Justiça suspende decisão que autorizava festas de réveillon em Porto Seguro

O Tribunal de Justiça, através da Desembargadora Cynthia Pina Resende revogou a decisão do Juiz de Direito Dr. Rogério que liberava estabelecimentos de realizarem festas de reveillon pagas com o limite de 200 pessoas.

A decisão tomada nesta terça-feira (29), estava em conflito com a primeira decisão que impedia o prefeito eleito Janio Natal e o Municipio de Porto Seguro de autorizarem tais eventos.

A medida é válida até o dia 4 de janeiro de 2021 e o descumprimento poderá resultar em multa de até R$ 300 mil. 

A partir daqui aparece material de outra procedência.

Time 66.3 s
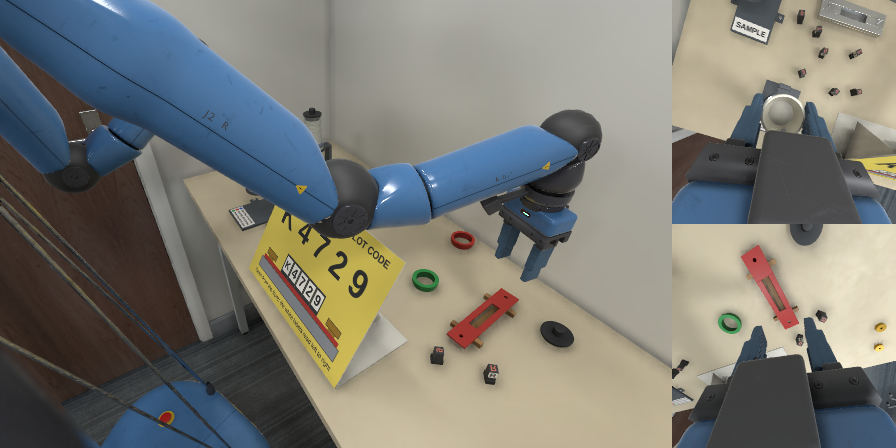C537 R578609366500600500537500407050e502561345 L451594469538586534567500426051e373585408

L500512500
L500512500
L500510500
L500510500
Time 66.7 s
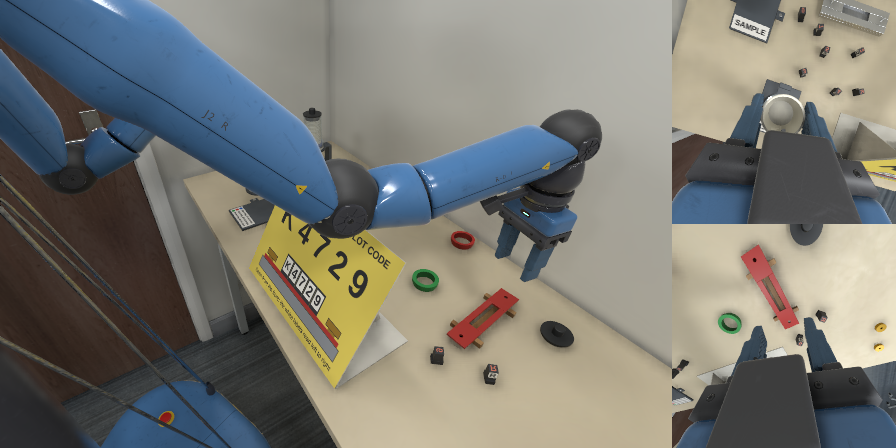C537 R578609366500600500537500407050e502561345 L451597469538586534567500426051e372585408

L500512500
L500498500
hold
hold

“O perigo da demora de uma decisão judicial é latente, considerando o notório volume de eventos programados e as notícias veiculadas nos meios de comunicação nacional e na rede mundial de computadores, da circulação de pessoas e desembarque de passageiros ao Município de Porto Seguro, bem como, diante da vigência da norma Estadual retromencionada, o que poderá, a despeito das deliberações pelos entes federativos interessados, ensejar perigosa e catastrófica aceleração do processo contaminação pela COVID-19, impondo reflexos irreparáveis em toda a população regional e local”, pontuou a magistrada.

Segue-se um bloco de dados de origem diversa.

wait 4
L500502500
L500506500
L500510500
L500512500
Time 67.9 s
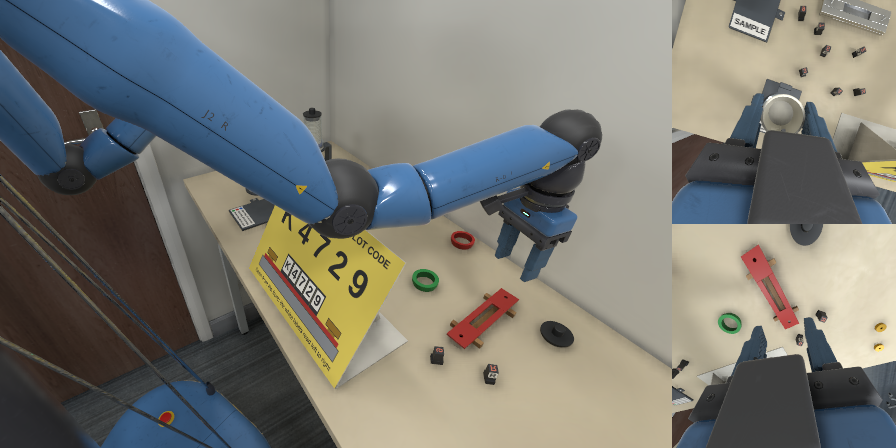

De acordo com a publicação, a liberação dos eventos, autorizados pelo juiz de Porto Seguro, configura usurpação de competência do Tribunal de Justiça (TJ), considerando que qualquer medida de um cumprimento de dever ao município só pode ser outorgada pelo próprio tribunal. 

Na decisão, a magistrada afirmou que a realização de festas de réveillon podem desencadear em uma “perigosa e catastrófica aceleração do processo contaminação pela Covid-19, impondo reflexos irreparáveis em toda a população regional e local”. 

O Governo do Estado publicou um decreto, no início de dezembro, que proíbe a realização de shows e festasna Bahia, independentemente do número de participantes. 

Na semana passada, o governo entrou com pedido de tutela antecipada de urgência, tentando a proibição de festas particulares previstas para esse fim de ano, em Porto Seguro, uma vez que já existe um decreto do estado com essas restrições.